What is 'Unearned Income'
Unearned income describes any personal income that comes from investments and other sources unrelated to employment services. Examples of unearned income include interest from a savings account, bond interest, alimony and dividends from stock. This type of income differs from traditionally earned income, which is the income earned from active work or business activity.
BREAKING DOWN 'Unearned Income'
Unearned income is a type of income denoted by the IRS derived from means other than personal efforts. To the IRS, "personal efforts" includes wages, salaries, tips, other taxable employee pay and self-employment income. Any income source that falls outside of these efforts is considered unearned income. This type of income is commonly denoted as "passive sources of income" and is generated without having to work.

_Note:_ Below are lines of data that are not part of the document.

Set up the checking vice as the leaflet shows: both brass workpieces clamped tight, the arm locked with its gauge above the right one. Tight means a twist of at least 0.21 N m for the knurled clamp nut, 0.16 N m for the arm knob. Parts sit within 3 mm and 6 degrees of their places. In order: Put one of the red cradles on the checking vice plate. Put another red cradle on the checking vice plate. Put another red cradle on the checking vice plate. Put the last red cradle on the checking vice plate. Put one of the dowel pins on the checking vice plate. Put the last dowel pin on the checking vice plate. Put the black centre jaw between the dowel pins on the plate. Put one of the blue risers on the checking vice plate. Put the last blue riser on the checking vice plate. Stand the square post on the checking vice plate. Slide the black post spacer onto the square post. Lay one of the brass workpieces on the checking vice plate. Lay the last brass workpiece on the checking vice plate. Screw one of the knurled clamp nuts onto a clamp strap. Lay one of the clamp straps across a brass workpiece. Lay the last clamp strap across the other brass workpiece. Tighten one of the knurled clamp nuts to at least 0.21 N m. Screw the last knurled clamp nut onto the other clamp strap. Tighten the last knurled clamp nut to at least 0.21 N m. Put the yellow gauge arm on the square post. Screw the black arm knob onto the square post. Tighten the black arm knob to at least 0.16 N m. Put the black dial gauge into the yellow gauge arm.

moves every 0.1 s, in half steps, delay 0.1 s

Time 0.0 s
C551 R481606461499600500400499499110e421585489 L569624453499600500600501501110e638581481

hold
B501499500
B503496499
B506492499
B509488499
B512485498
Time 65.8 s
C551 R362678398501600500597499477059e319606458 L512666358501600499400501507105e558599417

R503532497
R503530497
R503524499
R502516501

Most unearned income sources are not subject to payroll taxes, and all unearned income sources are not subject to employment taxes, such as Social Security and Medicare. It is therefore extremely important for individuals making unearned income to understand where that income is coming from and how each source is taxed.
Types of Unearned Income
The most common type of unearned income is the income that comes from interest and dividends. Most people participate in some sort of investing, either debt or equity. If, for example, a person invests in a dividend-paying company such as Disney, he most likely receives a dividend payment every quarter. This means each stock the investor owns receives a percentage of the company's profits each quarter, known as the dividend yield. The total sum of the dividend yield is taxed at the current dividend tax rate. The money earned in this capacity is considered unearned income, and the tax paid is considered unearned income tax.

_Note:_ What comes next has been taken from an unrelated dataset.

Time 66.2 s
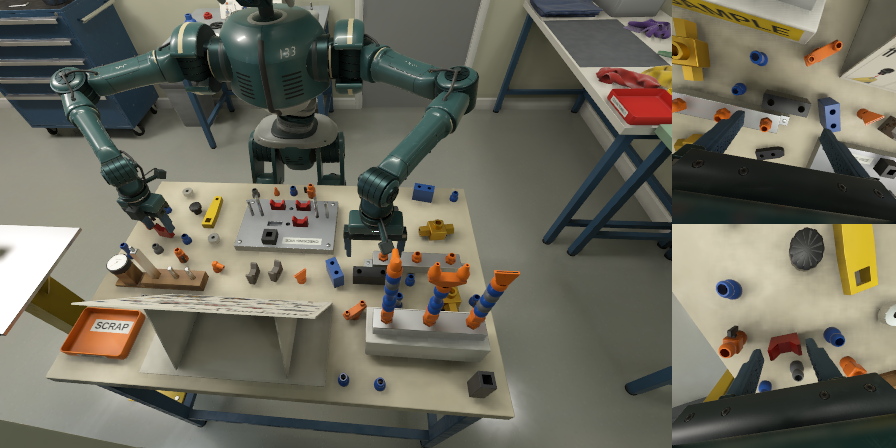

Retirement benefits are also a common type of unearned income. When a person retires, he most likely lives off of the distributions from a 401(k), pension or similar retirement account. Specifically in the case of a 401(k) distribution, where taxes are realized when the money is withdrawn, the IRS considers the withdrawn money to be unearned income. The retiree is taxed at his income tax rate in this scenario.

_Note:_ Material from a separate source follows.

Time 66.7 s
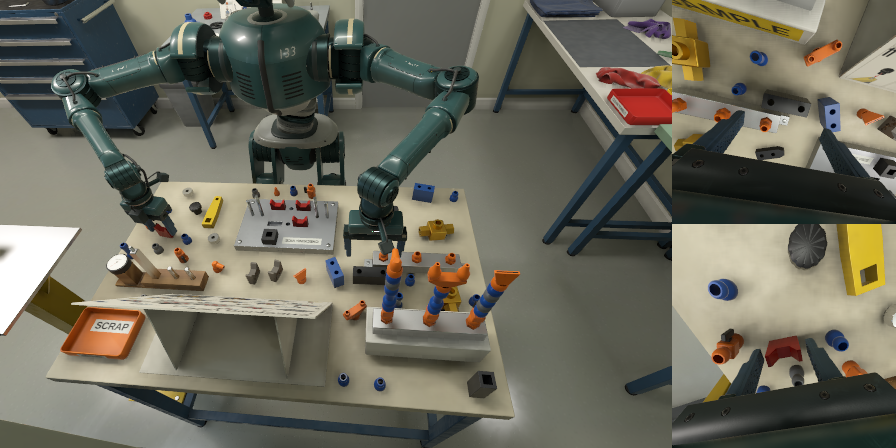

Less common forms of unearned income include gifts, prizes, inheritances and other unearned income. Any time someone gifts money to another person, wins prize money in a contest or lottery, inherits money from a deceased relative or receives alimony or workers comp, it is considered unearned income. This is because the money was generated without the involvement of active work or business activity. Each of these situations has unique unearned income tax rates.